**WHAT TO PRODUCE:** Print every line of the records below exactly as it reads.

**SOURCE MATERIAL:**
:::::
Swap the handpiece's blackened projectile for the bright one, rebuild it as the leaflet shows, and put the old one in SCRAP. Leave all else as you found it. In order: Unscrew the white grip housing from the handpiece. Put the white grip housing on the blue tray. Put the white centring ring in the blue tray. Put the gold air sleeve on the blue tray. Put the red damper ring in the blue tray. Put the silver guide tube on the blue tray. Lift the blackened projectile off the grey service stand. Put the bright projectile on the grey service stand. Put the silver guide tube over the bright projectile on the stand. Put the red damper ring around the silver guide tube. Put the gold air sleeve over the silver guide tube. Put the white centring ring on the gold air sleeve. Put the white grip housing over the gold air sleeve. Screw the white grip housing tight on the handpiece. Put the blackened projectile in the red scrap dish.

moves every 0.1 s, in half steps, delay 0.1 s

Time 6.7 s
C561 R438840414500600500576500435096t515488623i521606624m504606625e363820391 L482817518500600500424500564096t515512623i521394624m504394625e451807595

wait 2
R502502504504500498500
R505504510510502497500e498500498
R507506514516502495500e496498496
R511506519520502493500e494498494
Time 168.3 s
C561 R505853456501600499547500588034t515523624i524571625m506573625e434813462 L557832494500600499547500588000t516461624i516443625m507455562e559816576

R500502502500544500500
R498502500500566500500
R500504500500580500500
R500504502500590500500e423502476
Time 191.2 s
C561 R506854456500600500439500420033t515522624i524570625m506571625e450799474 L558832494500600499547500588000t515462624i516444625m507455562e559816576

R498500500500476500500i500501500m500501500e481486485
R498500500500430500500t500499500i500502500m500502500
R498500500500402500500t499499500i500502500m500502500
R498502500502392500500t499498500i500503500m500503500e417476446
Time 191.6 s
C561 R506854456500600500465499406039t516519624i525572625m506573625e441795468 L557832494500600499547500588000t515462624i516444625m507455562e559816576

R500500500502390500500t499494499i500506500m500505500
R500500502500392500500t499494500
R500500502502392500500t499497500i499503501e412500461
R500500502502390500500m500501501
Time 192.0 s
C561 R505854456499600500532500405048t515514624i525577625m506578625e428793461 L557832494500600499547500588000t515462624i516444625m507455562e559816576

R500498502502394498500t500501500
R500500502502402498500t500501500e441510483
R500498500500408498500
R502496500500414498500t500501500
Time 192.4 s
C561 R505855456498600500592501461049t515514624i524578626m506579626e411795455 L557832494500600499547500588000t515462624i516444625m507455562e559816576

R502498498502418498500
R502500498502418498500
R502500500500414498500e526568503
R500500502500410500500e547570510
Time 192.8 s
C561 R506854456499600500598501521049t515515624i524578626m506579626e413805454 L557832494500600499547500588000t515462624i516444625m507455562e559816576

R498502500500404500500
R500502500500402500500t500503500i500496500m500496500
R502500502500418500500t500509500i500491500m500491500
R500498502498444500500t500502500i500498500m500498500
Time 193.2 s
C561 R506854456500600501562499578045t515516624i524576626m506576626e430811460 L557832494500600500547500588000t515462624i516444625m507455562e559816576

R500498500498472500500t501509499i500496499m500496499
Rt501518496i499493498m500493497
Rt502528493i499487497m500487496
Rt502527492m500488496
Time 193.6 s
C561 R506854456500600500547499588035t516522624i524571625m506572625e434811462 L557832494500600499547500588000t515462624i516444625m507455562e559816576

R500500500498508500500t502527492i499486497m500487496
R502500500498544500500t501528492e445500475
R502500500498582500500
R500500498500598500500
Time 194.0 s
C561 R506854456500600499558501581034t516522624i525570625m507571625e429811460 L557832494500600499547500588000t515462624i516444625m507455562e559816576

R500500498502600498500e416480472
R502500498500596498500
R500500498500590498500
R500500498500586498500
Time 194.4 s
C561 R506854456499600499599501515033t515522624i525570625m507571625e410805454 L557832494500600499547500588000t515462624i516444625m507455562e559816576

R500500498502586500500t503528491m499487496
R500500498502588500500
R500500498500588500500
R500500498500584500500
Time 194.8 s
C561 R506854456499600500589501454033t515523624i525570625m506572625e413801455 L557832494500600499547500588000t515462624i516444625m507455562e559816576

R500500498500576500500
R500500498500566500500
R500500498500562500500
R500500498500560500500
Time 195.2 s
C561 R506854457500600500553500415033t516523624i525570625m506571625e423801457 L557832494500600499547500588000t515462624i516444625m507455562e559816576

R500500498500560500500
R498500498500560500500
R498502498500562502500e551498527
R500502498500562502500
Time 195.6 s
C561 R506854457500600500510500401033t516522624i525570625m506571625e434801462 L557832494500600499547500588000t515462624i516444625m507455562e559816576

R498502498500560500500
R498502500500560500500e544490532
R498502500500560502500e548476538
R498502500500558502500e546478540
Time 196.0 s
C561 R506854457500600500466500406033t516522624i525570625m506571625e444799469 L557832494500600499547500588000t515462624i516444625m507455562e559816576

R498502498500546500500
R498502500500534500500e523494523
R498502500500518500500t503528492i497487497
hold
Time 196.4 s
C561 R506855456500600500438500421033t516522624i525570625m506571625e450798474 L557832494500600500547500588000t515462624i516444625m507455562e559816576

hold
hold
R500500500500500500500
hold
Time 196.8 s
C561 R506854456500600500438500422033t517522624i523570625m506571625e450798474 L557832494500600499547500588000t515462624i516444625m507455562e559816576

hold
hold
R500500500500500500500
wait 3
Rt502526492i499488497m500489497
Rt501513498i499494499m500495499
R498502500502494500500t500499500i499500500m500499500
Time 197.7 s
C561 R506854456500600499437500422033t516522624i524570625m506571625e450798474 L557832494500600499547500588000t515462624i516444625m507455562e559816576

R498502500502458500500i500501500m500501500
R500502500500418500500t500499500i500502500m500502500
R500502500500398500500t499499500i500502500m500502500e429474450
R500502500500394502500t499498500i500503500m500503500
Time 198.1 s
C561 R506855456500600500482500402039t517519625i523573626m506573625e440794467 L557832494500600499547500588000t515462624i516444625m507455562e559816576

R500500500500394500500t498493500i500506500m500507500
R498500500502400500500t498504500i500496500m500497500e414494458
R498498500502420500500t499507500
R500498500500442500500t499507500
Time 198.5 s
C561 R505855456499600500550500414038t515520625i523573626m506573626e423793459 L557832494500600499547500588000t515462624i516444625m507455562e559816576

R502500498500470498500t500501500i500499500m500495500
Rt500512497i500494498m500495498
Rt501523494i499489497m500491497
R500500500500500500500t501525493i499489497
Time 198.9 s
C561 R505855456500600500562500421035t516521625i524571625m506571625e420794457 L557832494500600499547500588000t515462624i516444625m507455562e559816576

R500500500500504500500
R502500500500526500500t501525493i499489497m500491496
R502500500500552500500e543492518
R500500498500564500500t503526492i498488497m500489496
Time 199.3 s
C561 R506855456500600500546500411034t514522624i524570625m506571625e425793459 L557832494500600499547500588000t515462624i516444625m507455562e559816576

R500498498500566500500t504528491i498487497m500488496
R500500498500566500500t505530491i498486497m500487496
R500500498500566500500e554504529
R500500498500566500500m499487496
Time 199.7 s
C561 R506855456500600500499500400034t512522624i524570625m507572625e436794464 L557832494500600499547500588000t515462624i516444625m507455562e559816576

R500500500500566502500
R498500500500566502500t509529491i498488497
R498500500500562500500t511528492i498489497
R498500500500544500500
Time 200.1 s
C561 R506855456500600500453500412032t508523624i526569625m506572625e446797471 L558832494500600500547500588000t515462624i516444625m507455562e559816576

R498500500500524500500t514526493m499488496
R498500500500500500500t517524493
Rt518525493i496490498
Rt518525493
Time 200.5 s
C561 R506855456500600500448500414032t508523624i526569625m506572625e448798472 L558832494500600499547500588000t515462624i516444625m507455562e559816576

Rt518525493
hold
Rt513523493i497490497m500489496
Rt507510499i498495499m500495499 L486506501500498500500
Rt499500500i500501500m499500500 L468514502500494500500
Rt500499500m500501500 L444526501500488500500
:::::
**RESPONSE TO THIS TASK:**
Swap the handpiece's blackened projectile for the bright one, rebuild it as the leaflet shows, and put the old one in SCRAP. Leave all else as you found it. In order: Unscrew the white grip housing from the handpiece. Put the white grip housing on the blue tray. Put the white centring ring in the blue tray. Put the gold air sleeve on the blue tray. Put the red damper ring in the blue tray. Put the silver guide tube on the blue tray. Lift the blackened projectile off the grey service stand. Put the bright projectile on the grey service stand. Put the silver guide tube over the bright projectile on the stand. Put the red damper ring around the silver guide tube. Put the gold air sleeve over the silver guide tube. Put the white centring ring on the gold air sleeve. Put the white grip housing over the gold air sleeve. Screw the white grip housing tight on the handpiece. Put the blackened projectile in the red scrap dish.

moves every 0.1 s, in half steps, delay 0.1 s

Time 6.7 s
C561 R438840414500600500576500435096t515488623i521606624m504606625e363820391 L482817518500600500424500564096t515512623i521394624m504394625e451807595

wait 2
R502502504504500498500
R505504510510502497500e498500498
R507506514516502495500e496498496
R511506519520502493500e494498494
Time 168.3 s
C561 R505853456501600499547500588034t515523624i524571625m506573625e434813462 L557832494500600499547500588000t516461624i516443625m507455562e559816576

R500502502500544500500
R498502500500566500500
R500504500500580500500
R500504502500590500500e423502476
Time 191.2 s
C561 R506854456500600500439500420033t515522624i524570625m506571625e450799474 L558832494500600499547500588000t515462624i516444625m507455562e559816576

R498500500500476500500i500501500m500501500e481486485
R498500500500430500500t500499500i500502500m500502500
R498500500500402500500t499499500i500502500m500502500
R498502500502392500500t499498500i500503500m500503500e417476446
Time 191.6 s
C561 R506854456500600500465499406039t516519624i525572625m506573625e441795468 L557832494500600499547500588000t515462624i516444625m507455562e559816576

R500500500502390500500t499494499i500506500m500505500
R500500502500392500500t499494500
R500500502502392500500t499497500i499503501e412500461
R500500502502390500500m500501501
Time 192.0 s
C561 R505854456499600500532500405048t515514624i525577625m506578625e428793461 L557832494500600499547500588000t515462624i516444625m507455562e559816576

R500498502502394498500t500501500
R500500502502402498500t500501500e441510483
R500498500500408498500
R502496500500414498500t500501500
Time 192.4 s
C561 R505855456498600500592501461049t515514624i524578626m506579626e411795455 L557832494500600499547500588000t515462624i516444625m507455562e559816576

R502498498502418498500
R502500498502418498500
R502500500500414498500e526568503
R500500502500410500500e547570510
Time 192.8 s
C561 R506854456499600500598501521049t515515624i524578626m506579626e413805454 L557832494500600499547500588000t515462624i516444625m507455562e559816576

R498502500500404500500
R500502500500402500500t500503500i500496500m500496500
R502500502500418500500t500509500i500491500m500491500
R500498502498444500500t500502500i500498500m500498500
Time 193.2 s
C561 R506854456500600501562499578045t515516624i524576626m506576626e430811460 L557832494500600500547500588000t515462624i516444625m507455562e559816576

R500498500498472500500t501509499i500496499m500496499
Rt501518496i499493498m500493497
Rt502528493i499487497m500487496
Rt502527492m500488496
Time 193.6 s
C561 R506854456500600500547499588035t516522624i524571625m506572625e434811462 L557832494500600499547500588000t515462624i516444625m507455562e559816576

R500500500498508500500t502527492i499486497m500487496
R502500500498544500500t501528492e445500475
R502500500498582500500
R500500498500598500500
Time 194.0 s
C561 R506854456500600499558501581034t516522624i525570625m507571625e429811460 L557832494500600499547500588000t515462624i516444625m507455562e559816576

R500500498502600498500e416480472
R502500498500596498500
R500500498500590498500
R500500498500586498500
Time 194.4 s
C561 R506854456499600499599501515033t515522624i525570625m507571625e410805454 L557832494500600499547500588000t515462624i516444625m507455562e559816576

R500500498502586500500t503528491m499487496
R500500498502588500500
R500500498500588500500
R500500498500584500500
Time 194.8 s
C561 R506854456499600500589501454033t515523624i525570625m506572625e413801455 L557832494500600499547500588000t515462624i516444625m507455562e559816576

R500500498500576500500
R500500498500566500500
R500500498500562500500
R500500498500560500500
Time 195.2 s
C561 R506854457500600500553500415033t516523624i525570625m506571625e423801457 L557832494500600499547500588000t515462624i516444625m507455562e559816576

R500500498500560500500
R498500498500560500500
R498502498500562502500e551498527
R500502498500562502500
Time 195.6 s
C561 R506854457500600500510500401033t516522624i525570625m506571625e434801462 L557832494500600499547500588000t515462624i516444625m507455562e559816576

R498502498500560500500
R498502500500560500500e544490532
R498502500500560502500e548476538
R498502500500558502500e546478540
Time 196.0 s
C561 R506854457500600500466500406033t516522624i525570625m506571625e444799469 L557832494500600499547500588000t515462624i516444625m507455562e559816576

R498502498500546500500
R498502500500534500500e523494523
R498502500500518500500t503528492i497487497
hold
Time 196.4 s
C561 R506855456500600500438500421033t516522624i525570625m506571625e450798474 L557832494500600500547500588000t515462624i516444625m507455562e559816576

hold
hold
R500500500500500500500
hold
Time 196.8 s
C561 R506854456500600500438500422033t517522624i523570625m506571625e450798474 L557832494500600499547500588000t515462624i516444625m507455562e559816576

hold
hold
R500500500500500500500
wait 3
Rt502526492i499488497m500489497
Rt501513498i499494499m500495499
R498502500502494500500t500499500i499500500m500499500
Time 197.7 s
C561 R506854456500600499437500422033t516522624i524570625m506571625e450798474 L557832494500600499547500588000t515462624i516444625m507455562e559816576

R498502500502458500500i500501500m500501500
R500502500500418500500t500499500i500502500m500502500
R500502500500398500500t499499500i500502500m500502500e429474450
R500502500500394502500t499498500i500503500m500503500
Time 198.1 s
C561 R506855456500600500482500402039t517519625i523573626m506573625e440794467 L557832494500600499547500588000t515462624i516444625m507455562e559816576

R500500500500394500500t498493500i500506500m500507500
R498500500502400500500t498504500i500496500m500497500e414494458
R498498500502420500500t499507500
R500498500500442500500t499507500
Time 198.5 s
C561 R505855456499600500550500414038t515520625i523573626m506573626e423793459 L557832494500600499547500588000t515462624i516444625m507455562e559816576

R502500498500470498500t500501500i500499500m500495500
Rt500512497i500494498m500495498
Rt501523494i499489497m500491497
R500500500500500500500t501525493i499489497
Time 198.9 s
C561 R505855456500600500562500421035t516521625i524571625m506571625e420794457 L557832494500600499547500588000t515462624i516444625m507455562e559816576

R500500500500504500500
R502500500500526500500t501525493i499489497m500491496
R502500500500552500500e543492518
R500500498500564500500t503526492i498488497m500489496
Time 199.3 s
C561 R506855456500600500546500411034t514522624i524570625m506571625e425793459 L557832494500600499547500588000t515462624i516444625m507455562e559816576

R500498498500566500500t504528491i498487497m500488496
R500500498500566500500t505530491i498486497m500487496
R500500498500566500500e554504529
R500500498500566500500m499487496
Time 199.7 s
C561 R506855456500600500499500400034t512522624i524570625m507572625e436794464 L557832494500600499547500588000t515462624i516444625m507455562e559816576

R500500500500566502500
R498500500500566502500t509529491i498488497
R498500500500562500500t511528492i498489497
R498500500500544500500
Time 200.1 s
C561 R506855456500600500453500412032t508523624i526569625m506572625e446797471 L558832494500600500547500588000t515462624i516444625m507455562e559816576

R498500500500524500500t514526493m499488496
R498500500500500500500t517524493
Rt518525493i496490498
Rt518525493
Time 200.5 s
C561 R506855456500600500448500414032t508523624i526569625m506572625e448798472 L558832494500600499547500588000t515462624i516444625m507455562e559816576

Rt518525493
hold
Rt513523493i497490497m500489496
Rt507510499i498495499m500495499 L486506501500498500500
Rt499500500i500501500m499500500 L468514502500494500500
Rt500499500m500501500 L444526501500488500500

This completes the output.